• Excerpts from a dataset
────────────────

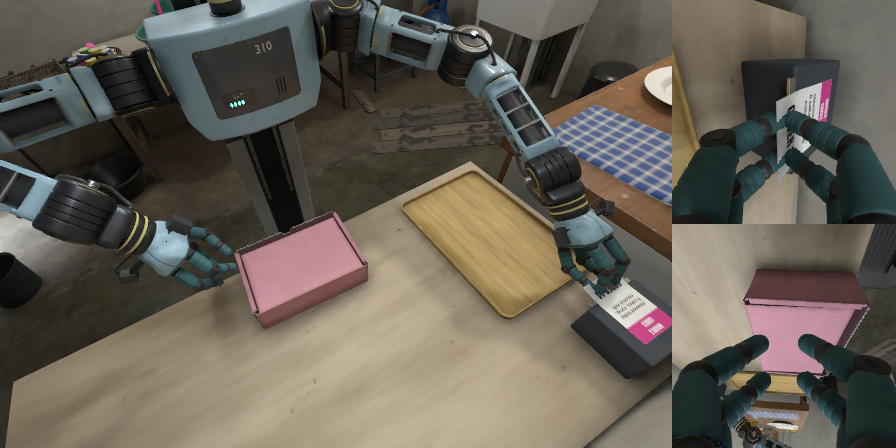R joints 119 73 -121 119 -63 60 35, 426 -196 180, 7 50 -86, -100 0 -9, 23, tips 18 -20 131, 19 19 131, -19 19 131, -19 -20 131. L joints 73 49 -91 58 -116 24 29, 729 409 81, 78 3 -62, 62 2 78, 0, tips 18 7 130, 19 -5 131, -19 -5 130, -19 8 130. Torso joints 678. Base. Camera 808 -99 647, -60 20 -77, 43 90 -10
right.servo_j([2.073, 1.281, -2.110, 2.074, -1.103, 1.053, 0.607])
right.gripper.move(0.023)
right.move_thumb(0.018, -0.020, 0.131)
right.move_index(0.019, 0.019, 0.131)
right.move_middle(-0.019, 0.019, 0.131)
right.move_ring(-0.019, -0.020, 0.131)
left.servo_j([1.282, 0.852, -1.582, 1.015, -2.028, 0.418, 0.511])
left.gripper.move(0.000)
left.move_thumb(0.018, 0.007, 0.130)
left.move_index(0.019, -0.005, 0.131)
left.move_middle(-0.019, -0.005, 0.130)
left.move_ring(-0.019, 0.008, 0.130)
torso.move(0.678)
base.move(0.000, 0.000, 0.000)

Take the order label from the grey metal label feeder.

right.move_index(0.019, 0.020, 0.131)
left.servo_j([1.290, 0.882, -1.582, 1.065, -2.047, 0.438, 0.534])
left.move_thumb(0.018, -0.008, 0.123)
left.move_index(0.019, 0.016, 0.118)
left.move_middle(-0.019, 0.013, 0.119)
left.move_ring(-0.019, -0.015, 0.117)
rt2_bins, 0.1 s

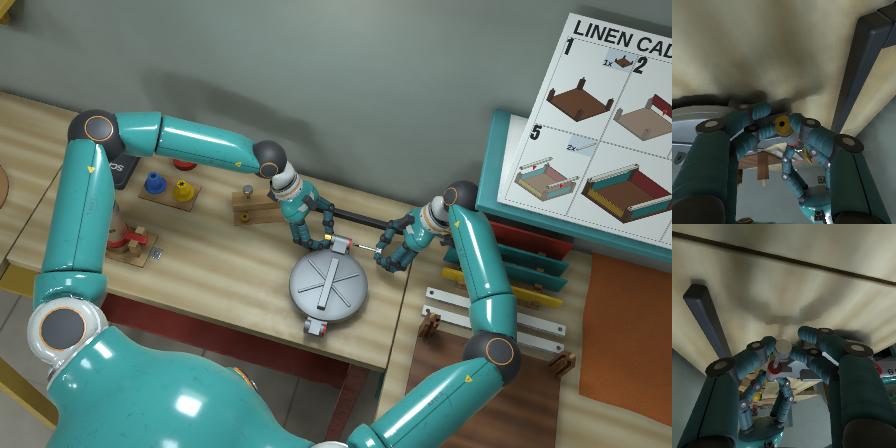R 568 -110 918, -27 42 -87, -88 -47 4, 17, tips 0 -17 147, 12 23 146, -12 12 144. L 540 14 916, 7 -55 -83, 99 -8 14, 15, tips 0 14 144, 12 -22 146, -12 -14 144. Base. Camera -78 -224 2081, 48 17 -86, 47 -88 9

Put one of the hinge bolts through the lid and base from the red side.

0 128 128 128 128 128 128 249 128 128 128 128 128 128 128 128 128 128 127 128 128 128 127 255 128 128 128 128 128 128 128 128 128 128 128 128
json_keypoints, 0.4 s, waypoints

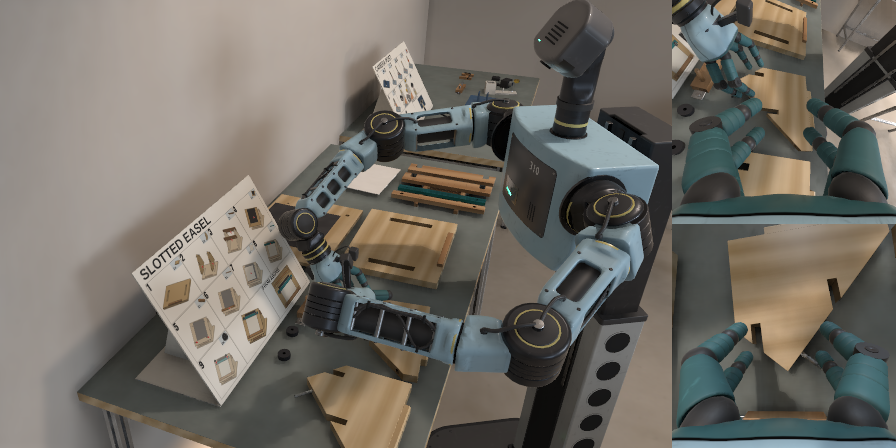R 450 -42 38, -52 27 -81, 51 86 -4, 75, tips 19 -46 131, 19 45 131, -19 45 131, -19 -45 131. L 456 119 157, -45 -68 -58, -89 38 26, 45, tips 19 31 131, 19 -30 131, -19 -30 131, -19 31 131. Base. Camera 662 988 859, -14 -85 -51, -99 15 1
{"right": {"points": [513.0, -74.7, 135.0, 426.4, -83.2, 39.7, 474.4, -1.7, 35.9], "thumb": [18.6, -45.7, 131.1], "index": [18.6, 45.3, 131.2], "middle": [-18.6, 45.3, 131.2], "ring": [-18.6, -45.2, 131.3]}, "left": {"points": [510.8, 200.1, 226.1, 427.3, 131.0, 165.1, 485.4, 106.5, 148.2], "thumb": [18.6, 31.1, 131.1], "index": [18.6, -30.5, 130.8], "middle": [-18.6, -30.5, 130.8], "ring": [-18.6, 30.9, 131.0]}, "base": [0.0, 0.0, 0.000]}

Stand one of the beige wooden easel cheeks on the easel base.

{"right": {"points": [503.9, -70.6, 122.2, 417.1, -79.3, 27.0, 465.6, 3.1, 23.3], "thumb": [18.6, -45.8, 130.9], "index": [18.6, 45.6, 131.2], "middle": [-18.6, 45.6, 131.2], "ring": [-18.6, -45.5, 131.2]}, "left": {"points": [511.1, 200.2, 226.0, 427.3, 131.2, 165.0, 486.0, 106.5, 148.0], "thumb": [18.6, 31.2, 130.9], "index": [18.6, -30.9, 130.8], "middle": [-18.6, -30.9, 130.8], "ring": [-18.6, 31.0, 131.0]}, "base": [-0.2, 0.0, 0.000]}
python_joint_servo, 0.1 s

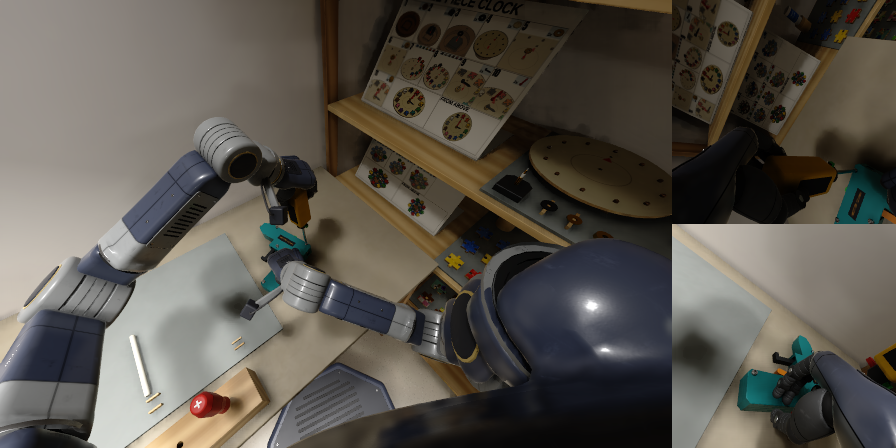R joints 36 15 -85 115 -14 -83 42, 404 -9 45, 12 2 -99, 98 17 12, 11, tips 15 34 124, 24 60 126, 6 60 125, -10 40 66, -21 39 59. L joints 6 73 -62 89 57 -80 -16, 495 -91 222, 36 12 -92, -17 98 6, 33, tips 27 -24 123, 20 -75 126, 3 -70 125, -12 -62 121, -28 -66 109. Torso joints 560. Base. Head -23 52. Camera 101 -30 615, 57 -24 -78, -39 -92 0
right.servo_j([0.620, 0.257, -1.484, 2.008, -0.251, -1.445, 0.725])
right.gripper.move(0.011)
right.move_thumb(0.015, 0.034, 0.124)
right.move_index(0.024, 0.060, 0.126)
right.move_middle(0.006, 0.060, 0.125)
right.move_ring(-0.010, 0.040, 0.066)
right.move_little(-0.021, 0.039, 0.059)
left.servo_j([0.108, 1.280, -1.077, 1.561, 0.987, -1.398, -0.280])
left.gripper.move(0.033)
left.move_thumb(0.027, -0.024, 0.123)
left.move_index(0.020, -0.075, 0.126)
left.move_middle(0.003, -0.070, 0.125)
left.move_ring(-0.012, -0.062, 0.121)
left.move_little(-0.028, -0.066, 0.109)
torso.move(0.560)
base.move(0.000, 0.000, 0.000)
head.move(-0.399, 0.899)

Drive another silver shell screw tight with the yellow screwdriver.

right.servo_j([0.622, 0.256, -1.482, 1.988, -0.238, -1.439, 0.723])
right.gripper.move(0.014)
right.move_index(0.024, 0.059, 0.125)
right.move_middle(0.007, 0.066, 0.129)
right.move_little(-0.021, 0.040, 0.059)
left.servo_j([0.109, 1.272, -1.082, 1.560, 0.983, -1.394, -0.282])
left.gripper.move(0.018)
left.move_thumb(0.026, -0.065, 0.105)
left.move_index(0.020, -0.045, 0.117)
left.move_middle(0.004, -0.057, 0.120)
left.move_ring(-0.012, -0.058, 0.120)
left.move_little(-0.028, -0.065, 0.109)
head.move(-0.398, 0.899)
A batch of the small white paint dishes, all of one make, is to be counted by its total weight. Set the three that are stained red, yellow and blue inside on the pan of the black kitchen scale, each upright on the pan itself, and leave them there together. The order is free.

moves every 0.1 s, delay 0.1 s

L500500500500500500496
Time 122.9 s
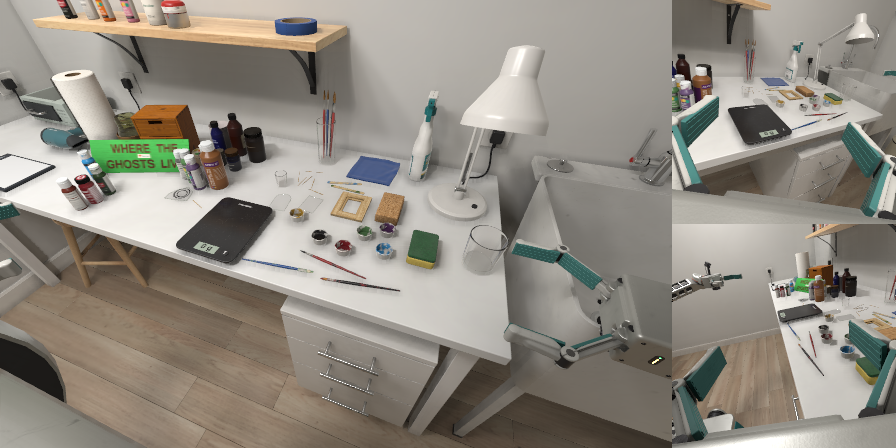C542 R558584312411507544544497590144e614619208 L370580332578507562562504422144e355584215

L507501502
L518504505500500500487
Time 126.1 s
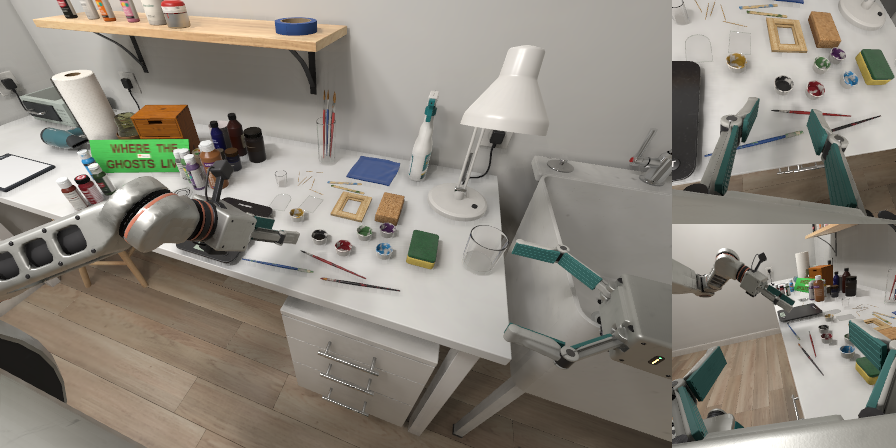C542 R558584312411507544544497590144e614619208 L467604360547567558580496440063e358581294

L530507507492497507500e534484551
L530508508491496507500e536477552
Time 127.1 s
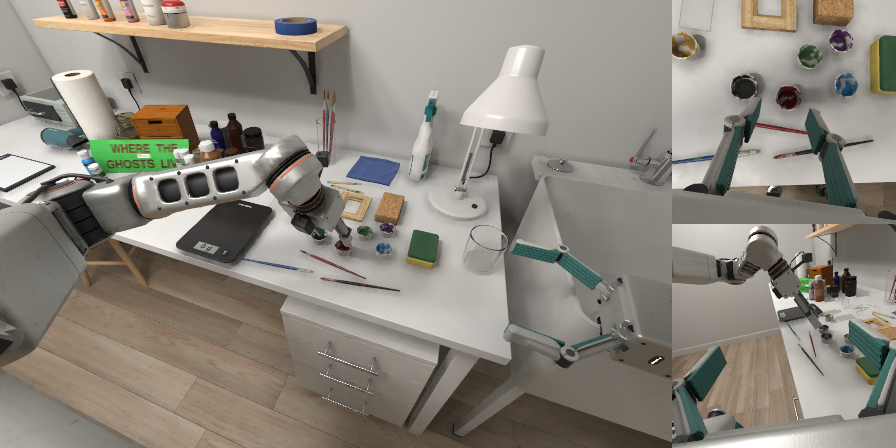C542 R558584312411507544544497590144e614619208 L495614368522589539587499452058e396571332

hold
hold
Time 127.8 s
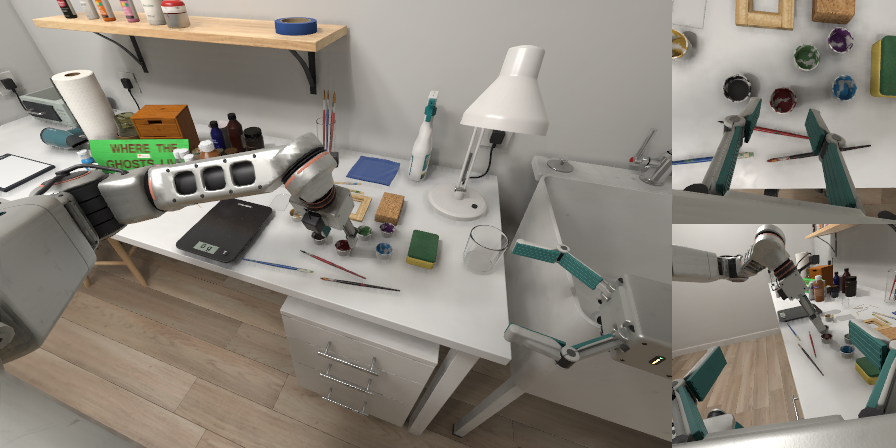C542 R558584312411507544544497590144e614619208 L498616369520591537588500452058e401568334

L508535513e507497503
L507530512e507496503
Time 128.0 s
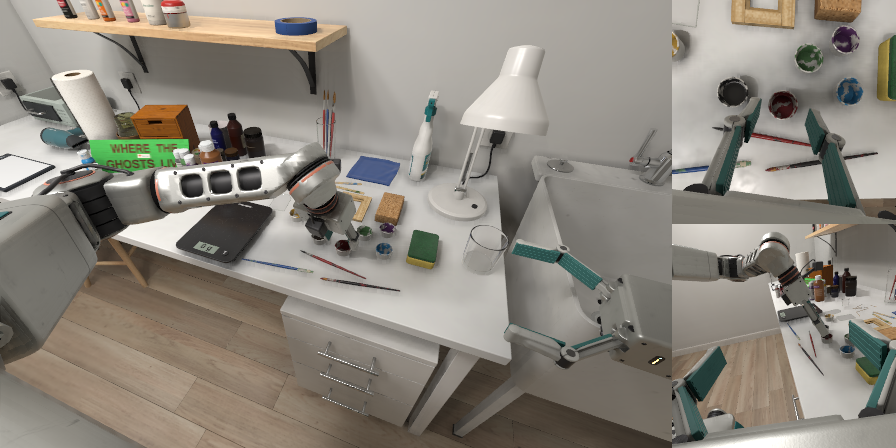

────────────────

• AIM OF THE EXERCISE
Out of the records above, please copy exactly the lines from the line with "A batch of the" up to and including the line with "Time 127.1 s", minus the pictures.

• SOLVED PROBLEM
A batch of the small white paint dishes, all of one make, is to be counted by its total weight. Set the three that are stained red, yellow and blue inside on the pan of the black kitchen scale, each upright on the pan itself, and leave them there together. The order is free.

moves every 0.1 s, delay 0.1 s

L500500500500500500496
Time 122.9 s
C542 R558584312411507544544497590144e614619208 L370580332578507562562504422144e355584215

L507501502
L518504505500500500487
Time 126.1 s
C542 R558584312411507544544497590144e614619208 L467604360547567558580496440063e358581294

L530507507492497507500e534484551
L530508508491496507500e536477552
Time 127.1 s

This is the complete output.